There is wide latitude in this type of financing under the laws of the various states, but a typical revenue bond financing for pollution control purposes would be as follows:
The public body and the business enter into an agreement, in which the business agrees to lease pollution control facilities from the public body. The public body, to obtain funds for the cost of the facility, then issues its bonds, which are secured by a lien on the lease payments made by the business. The facility may also be mortgaged to a trustee for the bondholders as additional security. The proceeds of the revenue bond issue are placed in a fund administered by a trustee. These funds are used to pay the costs of construction of the pollution control project as it is built. H.R. 78 provides that the Small Business Administration guarantee each lease separately.
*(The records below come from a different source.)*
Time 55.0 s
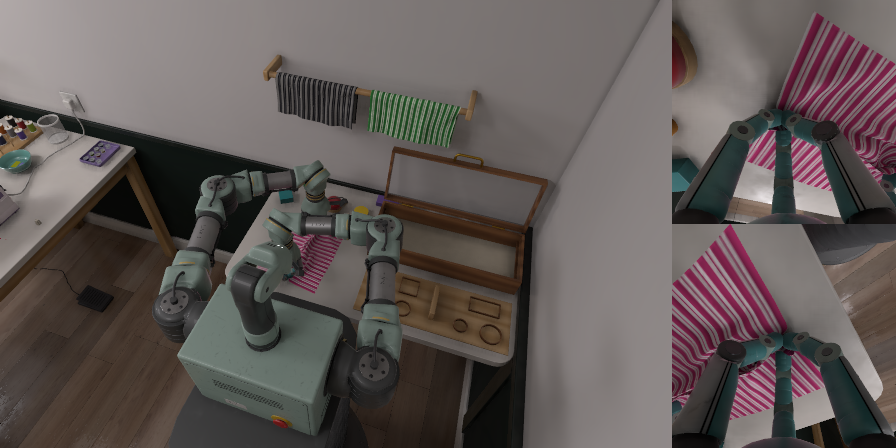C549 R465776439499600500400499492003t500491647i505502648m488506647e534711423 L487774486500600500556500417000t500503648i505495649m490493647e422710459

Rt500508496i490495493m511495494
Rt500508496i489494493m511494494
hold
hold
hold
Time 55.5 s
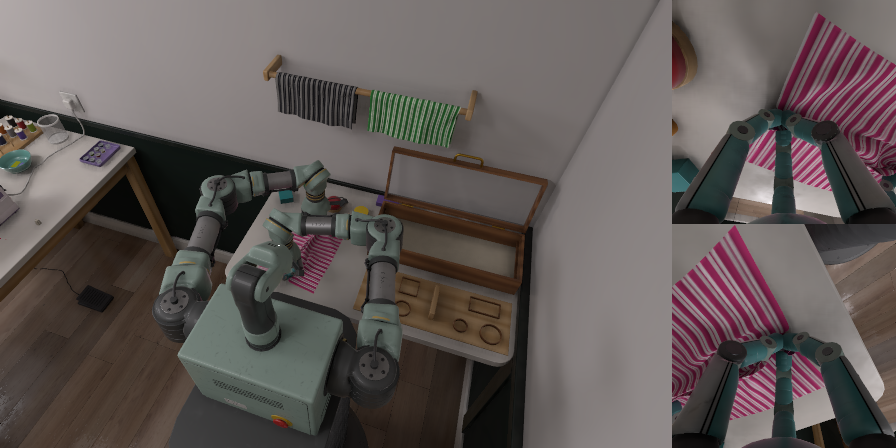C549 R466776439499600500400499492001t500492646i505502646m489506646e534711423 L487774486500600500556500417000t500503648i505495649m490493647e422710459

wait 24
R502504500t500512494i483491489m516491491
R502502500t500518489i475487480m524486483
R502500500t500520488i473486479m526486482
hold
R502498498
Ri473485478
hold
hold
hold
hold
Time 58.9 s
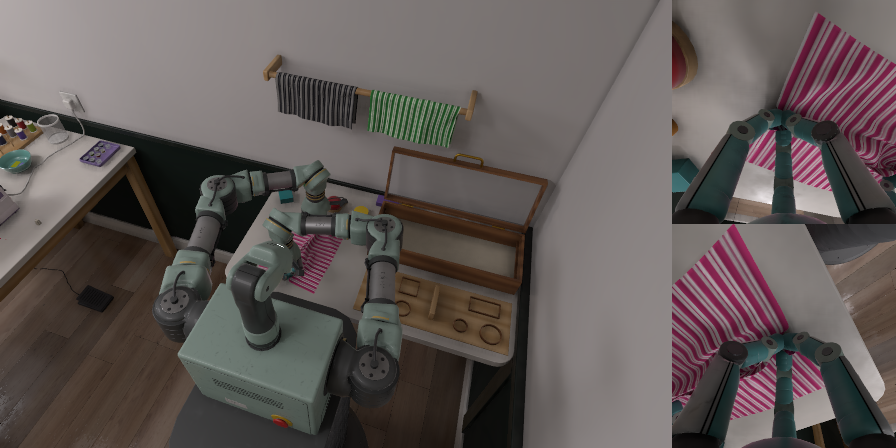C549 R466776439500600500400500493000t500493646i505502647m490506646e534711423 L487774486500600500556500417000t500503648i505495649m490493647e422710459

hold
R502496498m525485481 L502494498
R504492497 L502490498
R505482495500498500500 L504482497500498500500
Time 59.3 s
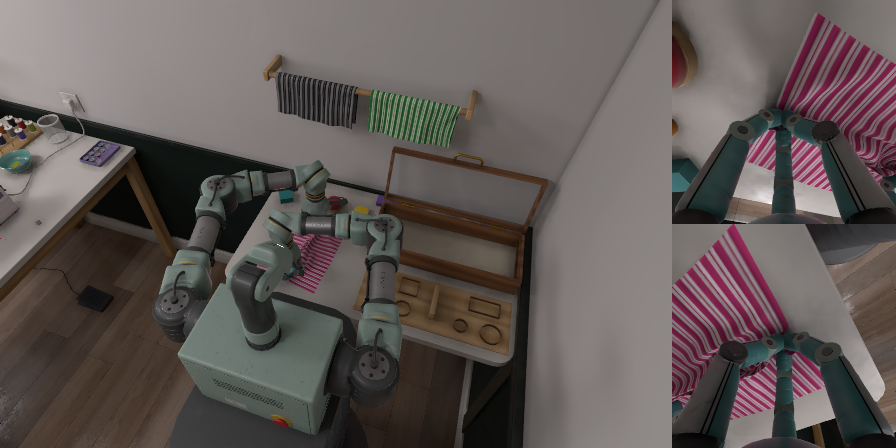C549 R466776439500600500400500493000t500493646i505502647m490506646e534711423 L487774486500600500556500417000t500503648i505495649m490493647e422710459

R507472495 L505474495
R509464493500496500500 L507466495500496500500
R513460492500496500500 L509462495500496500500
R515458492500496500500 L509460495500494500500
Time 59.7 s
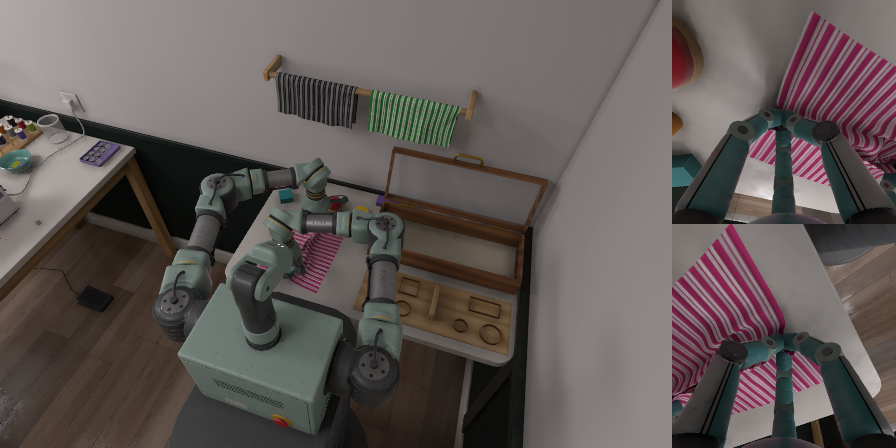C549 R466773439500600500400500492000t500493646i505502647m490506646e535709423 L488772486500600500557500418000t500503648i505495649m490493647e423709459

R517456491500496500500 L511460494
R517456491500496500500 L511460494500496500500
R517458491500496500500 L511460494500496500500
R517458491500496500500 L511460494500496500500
No matter what form the transaction takes, payments to the public body must be sufficient to cover debt service on the revenue bonds and other expenses incurred by the public body. The credit of the municipality or state creating the public body is not pledged to support the bonds in any way. The sole source of revenue to cover debt service must come from the small business-H.R. 78 shifts this burden to the Federal SBA.
There are numerous variations on this basic plan, depending upon State law. In the most common variation the business purchases the facility from the public body at the end of the lease term for a nominal consideration, thereby being treated as the owner for tax purposes during the lease period. It is also possible for the transaction to be an ordinary lease, with lease payments deducted by the business as rental payments. Revenue Ruling 68–590 provides that a corporation that enters into the type of financing described above can be considered the owner of the facility for Federal tax purposes, although in the typical financing, bare legal title to the facility is in the public body. In addition to the leasing route, in some states the public body may make a direct loan of bond proceeds to the business, secured by a loan agreement or note. In other states, the public body may enter into an installment sale agreement with the business, secured by an installment sales contract.
Funds for repayment to bondholders are available through rental payments for the use of such facilities by small business. In the case of a direct loan to a small business for the purpose of purchasing pollution control facilities, bondholders are repaid through loan repayments.
The bondholders are represented in their dealings with the public body and the business by a trustee, almost always a local bank. The trustee, as representative of the bondholders, has many duties and tasks to perform. It acts in effect as the administrator under the terms of the agreement entered into between the public body and the trustee. The proceeds of the revenue bond issue are placed in a construction fund administered by a trustee. These funds are used to pay the costs of construction of the pollution control project as it is built. The trustee typically invests the unused portion of the funds at a rate sufficient to pay the interest on the bonds. Lease payments by the business are made directly to the trustee who performs the necessary bookkeeping and provides for the payment to the bondholders of principal and interest to the bondholders.
Depending upon State law, the trustee and the public body may contract to expand the duties and functions of the trustee to embrace matters considered necessary by the parties and not contrary to State law.
The basic credit problem revolves around the following fact: Because the nature of pollution control facilities is nonproductive, pollution control revenue bond rentals are yet another charge on skimpy revenues.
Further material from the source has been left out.